It's my own fault, I know it. For whatever reason I've not been taking my meds. I have 'em... I just can't bring myself to swallow the ten bloody horsepills - and that's just in the morning. At night, it's another four. And now, I'm reaping the consequences. I'm over-emotional. I tend to cry at the slightest thing and everything frustrates me.

Tonight I burst into tears because my elder son is having dinner with my grandkids (and no, I wasn't invited, and I'm old school enough not to show up and expect to be welcome), and my younger son preferred to order in freaking Papa John's pizza instead of coming to share a meal with me. I feel about this big.

It's getting so that I have no feeling of self-worth any more. I do nothing but sit at the computer all day, and if it weren't for a couple of sweetie pies on different continents and one on this one, I could exist in a void. It's like... if I wasn't in a medical emergency situation, I wouldn't exist in my own family. healing was good for me, personally, but it distanced everyone again.
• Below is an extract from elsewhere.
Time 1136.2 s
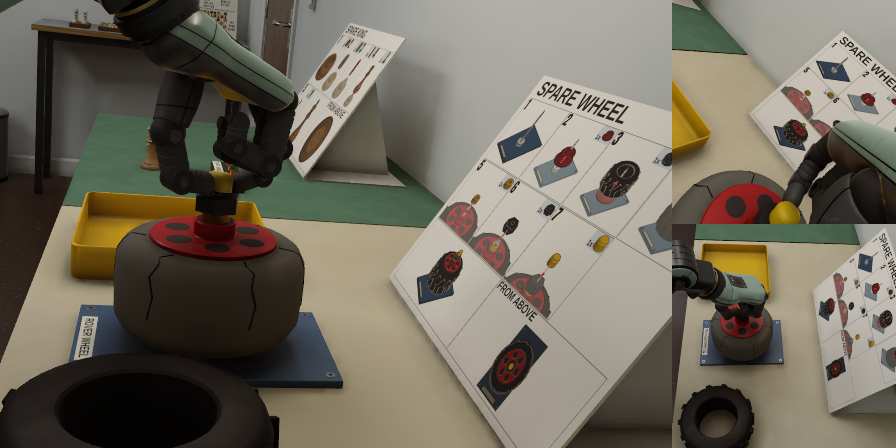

I just want to feel wanted, you know? Even needed by someone. And I don't feel it. Not in the slightest. I guess I should take the fucking anti-depressants again... ya think? Even my writing isn't making me happy these days.. which I guess doesn't matter. It's not like anyone is reading it, after all.


I need some contact here, you guys. Please stop in and say hello, or share something uplifting. Make me see there's still good in the damned world? Let me know you can see me?

Please?

Comments

( 52 comments — Leave a comment )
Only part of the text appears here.